Ta mère, à vingt-six ans, est une grosse rose dont les joues supportent comme deux hannetons les yeux qui semblent bourdonner et s’envoler. Son double petit menton, vu de profil, est assez d’un Louis XIV, et sa bouche, sous le nez large mais bien fait, a la forme d’un chapeau de polichinelle. Le sourire découvre les dents brillantes et petites dont deux plus aiguës en haut ont poussé en avant et de chaque côté. Elle aime et elle rit de tout son cœur qui est d’or et agité au moindre souffle comme celui de la rose. Aucun grain de rosée n’accueille si vite le soleil qu’une de ses larmes le sourire. Sur son chignon un ruban est posé, frère de ce papillon du Brésil qui, au-dessus de la cheminée, luit comme un miroir d’azur. Elle porte ce soir un corsage clair et une robe sombre, elle est assise sur une chaise basse en face du feu et je lui dis : « Ginette, il est temps de prendre ton quinquina. » Elle sort un instant, puis revient et se penche sur ce papier avec tendresse et va se rasseoir. Maintenant fondue dans l’ombre elle babille d’une voix nerveuse qui se fait si chaude pour le chant. J’entends qu’elle dit : « l’air de petits myosotis… il y en a de très fines… » De quoi parle-t-elle ?… cependant que tu dors, ô Bernadette ! toi qu’elle placera comme un bouton de rose sur son cœur qui te nourrit.

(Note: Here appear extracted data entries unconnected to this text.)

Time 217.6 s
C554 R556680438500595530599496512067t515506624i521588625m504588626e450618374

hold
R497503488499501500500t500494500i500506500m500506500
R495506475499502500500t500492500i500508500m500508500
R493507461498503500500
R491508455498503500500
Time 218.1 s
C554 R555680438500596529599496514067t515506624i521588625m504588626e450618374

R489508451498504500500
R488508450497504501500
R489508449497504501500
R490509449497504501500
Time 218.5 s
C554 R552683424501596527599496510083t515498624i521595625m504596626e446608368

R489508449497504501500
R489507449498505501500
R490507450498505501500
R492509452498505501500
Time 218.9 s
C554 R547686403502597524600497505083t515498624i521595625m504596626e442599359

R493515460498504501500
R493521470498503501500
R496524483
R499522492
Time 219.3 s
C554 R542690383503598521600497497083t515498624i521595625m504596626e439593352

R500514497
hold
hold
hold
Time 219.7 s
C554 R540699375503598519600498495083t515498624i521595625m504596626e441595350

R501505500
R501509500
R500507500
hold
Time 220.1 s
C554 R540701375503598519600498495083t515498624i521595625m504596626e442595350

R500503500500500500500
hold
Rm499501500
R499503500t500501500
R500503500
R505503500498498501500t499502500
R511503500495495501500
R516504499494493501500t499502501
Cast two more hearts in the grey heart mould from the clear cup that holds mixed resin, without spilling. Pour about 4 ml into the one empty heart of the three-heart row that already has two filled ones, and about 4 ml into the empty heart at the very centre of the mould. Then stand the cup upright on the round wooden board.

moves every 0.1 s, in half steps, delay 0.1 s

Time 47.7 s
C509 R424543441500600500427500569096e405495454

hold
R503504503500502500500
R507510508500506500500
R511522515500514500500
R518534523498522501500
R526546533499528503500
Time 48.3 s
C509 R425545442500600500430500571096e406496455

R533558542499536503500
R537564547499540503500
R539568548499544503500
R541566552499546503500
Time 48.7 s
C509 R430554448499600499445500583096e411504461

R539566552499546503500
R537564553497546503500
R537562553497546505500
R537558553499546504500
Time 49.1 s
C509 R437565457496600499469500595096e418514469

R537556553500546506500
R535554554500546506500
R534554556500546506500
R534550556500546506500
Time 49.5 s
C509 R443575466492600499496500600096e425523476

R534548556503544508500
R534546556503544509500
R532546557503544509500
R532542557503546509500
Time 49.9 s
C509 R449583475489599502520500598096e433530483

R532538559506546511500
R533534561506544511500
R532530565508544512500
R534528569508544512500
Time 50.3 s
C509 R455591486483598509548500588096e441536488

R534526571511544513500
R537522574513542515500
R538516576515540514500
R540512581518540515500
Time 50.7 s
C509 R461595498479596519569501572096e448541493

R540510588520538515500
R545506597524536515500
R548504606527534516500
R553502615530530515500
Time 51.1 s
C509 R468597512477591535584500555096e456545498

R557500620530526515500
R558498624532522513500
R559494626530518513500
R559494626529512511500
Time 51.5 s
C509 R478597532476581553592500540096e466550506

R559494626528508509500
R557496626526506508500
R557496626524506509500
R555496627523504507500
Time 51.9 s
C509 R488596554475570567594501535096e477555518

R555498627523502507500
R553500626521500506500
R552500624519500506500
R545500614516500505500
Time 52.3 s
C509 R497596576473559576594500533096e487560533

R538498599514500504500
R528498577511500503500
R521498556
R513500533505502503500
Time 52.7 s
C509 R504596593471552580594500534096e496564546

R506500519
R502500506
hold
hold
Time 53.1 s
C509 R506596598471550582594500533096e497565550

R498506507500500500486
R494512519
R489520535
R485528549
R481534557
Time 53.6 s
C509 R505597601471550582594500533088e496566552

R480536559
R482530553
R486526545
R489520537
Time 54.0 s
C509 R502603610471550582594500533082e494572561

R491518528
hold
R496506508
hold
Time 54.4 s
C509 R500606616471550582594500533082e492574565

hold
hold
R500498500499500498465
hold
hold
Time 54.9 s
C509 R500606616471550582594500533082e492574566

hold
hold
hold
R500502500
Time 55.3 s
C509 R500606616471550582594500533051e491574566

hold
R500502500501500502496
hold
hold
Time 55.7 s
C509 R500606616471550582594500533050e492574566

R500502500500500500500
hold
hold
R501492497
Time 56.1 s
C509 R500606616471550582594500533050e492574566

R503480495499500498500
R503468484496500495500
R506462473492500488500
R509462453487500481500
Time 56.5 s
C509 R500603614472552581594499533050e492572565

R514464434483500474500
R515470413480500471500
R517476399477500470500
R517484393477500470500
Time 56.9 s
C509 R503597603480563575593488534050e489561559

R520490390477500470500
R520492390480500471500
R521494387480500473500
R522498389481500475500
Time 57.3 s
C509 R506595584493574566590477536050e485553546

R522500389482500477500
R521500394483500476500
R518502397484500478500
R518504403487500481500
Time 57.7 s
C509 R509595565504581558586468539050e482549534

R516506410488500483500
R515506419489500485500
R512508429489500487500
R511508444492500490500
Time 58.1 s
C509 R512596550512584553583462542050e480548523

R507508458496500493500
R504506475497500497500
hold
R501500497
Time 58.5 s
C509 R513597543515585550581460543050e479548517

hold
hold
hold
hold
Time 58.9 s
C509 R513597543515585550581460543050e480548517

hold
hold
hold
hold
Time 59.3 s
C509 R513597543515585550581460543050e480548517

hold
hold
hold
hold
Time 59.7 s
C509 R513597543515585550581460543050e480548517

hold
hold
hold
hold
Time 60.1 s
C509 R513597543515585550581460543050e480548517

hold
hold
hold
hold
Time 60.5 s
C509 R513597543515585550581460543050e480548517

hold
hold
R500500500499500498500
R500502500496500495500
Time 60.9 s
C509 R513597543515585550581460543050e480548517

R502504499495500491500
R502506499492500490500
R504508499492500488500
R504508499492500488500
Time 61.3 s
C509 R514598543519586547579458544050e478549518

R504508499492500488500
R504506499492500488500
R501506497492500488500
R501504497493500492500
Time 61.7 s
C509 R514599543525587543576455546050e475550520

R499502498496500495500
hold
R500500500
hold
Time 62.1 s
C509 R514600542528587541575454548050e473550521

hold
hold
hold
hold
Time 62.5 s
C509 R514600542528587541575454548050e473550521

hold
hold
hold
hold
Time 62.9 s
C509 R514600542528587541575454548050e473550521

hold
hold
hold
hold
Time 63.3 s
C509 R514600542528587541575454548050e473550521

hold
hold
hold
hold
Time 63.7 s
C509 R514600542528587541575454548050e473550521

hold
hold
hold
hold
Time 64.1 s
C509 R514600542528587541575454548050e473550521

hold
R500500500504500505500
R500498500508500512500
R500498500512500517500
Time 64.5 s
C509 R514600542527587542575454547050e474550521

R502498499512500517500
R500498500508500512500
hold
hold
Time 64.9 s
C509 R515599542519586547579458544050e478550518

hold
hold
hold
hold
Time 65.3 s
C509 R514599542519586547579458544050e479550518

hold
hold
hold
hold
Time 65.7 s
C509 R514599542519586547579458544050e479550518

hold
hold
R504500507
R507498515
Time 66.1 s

Tout auprès de ta mère il y a une grande ombre, la plus grande du salon, et la flamme éclaire la face de cette ombre et la neige éternelle de ses cheveux et, sur le nez long, très en avant des yeux couleur de lin, s’appuient les cercles d’or qui jadis autour d’autres yeux encadrèrent des choses et des êtres des Antilles.

O Bernadette ! C’est ton aïeule paternelle, c’est de la nuit vivante à genoux devant toi et elle te serre contre son vêtement sombre comme le soir serre une étoile.